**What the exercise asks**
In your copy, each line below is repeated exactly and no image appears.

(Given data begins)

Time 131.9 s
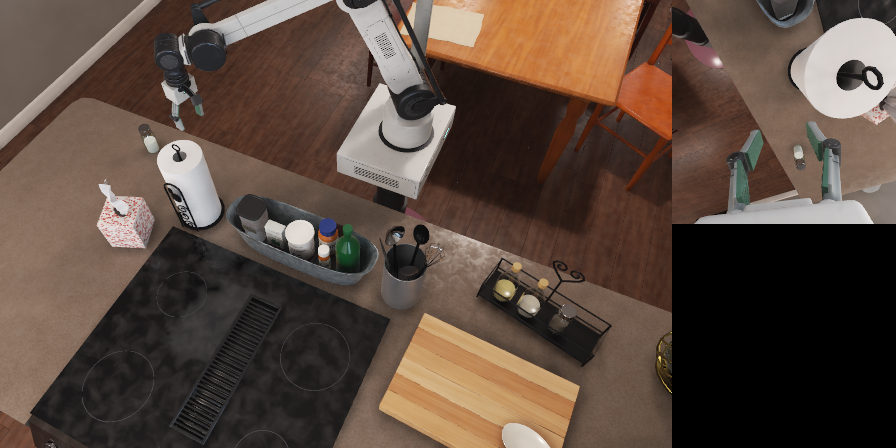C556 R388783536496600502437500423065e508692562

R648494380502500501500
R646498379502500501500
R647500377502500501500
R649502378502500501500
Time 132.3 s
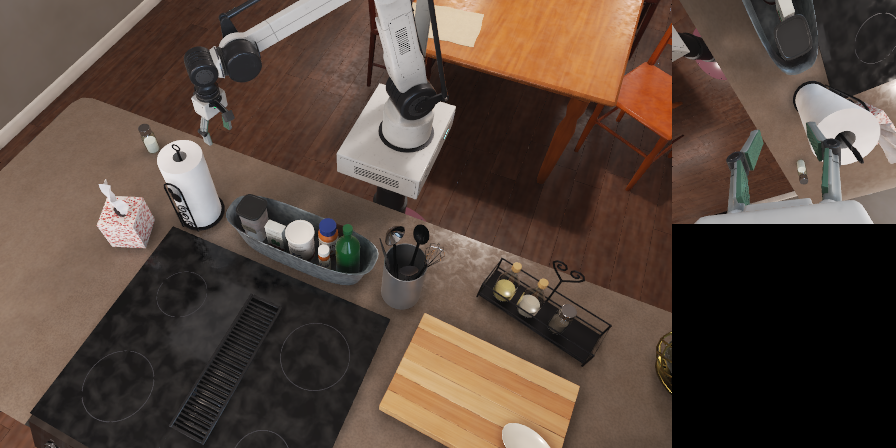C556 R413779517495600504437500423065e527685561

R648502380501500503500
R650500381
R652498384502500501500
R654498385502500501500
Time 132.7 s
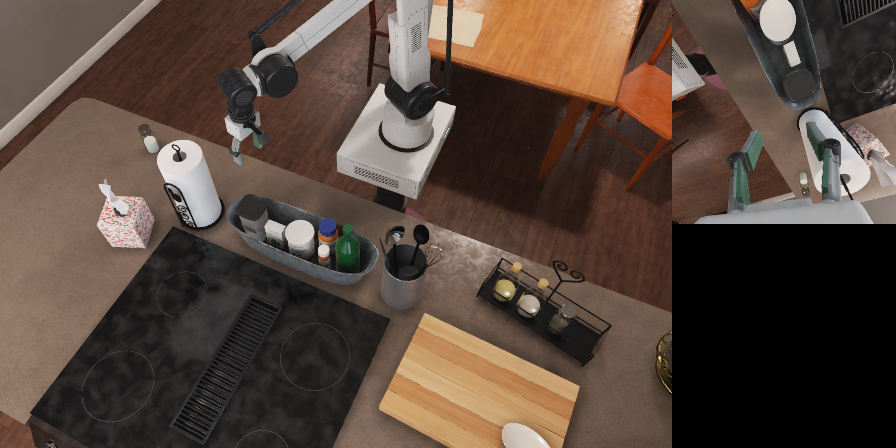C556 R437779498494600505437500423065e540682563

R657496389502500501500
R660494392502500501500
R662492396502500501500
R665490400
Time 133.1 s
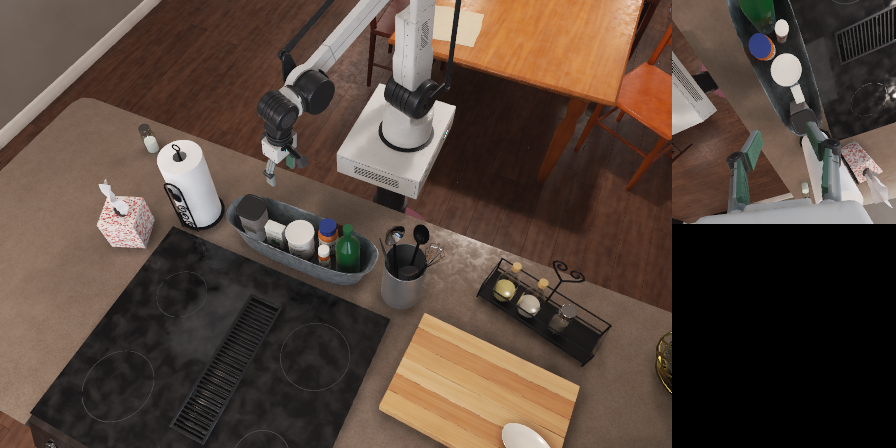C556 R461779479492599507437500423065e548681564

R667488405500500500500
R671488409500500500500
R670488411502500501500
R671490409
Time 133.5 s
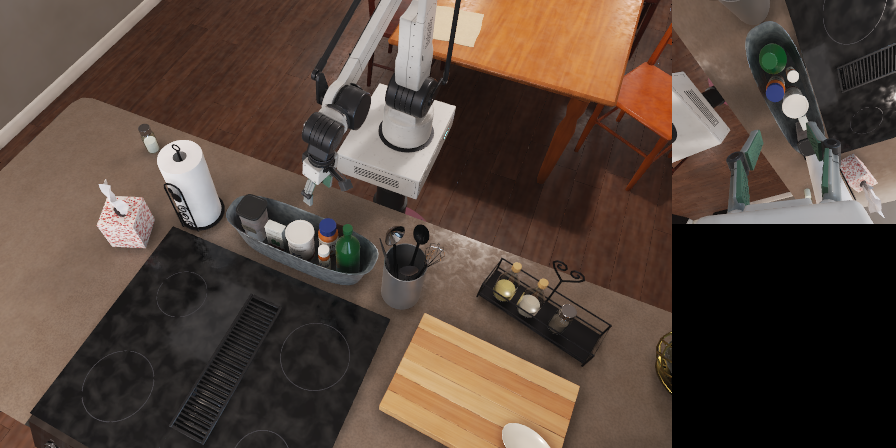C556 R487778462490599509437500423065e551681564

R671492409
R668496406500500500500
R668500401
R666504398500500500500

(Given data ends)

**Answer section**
Time 131.9 s
C556 R388783536496600502437500423065e508692562

R648494380502500501500
R646498379502500501500
R647500377502500501500
R649502378502500501500
Time 132.3 s
C556 R413779517495600504437500423065e527685561

R648502380501500503500
R650500381
R652498384502500501500
R654498385502500501500
Time 132.7 s
C556 R437779498494600505437500423065e540682563

R657496389502500501500
R660494392502500501500
R662492396502500501500
R665490400
Time 133.1 s
C556 R461779479492599507437500423065e548681564

R667488405500500500500
R671488409500500500500
R670488411502500501500
R671490409
Time 133.5 s
C556 R487778462490599509437500423065e551681564

R671492409
R668496406500500500500
R668500401
R666504398500500500500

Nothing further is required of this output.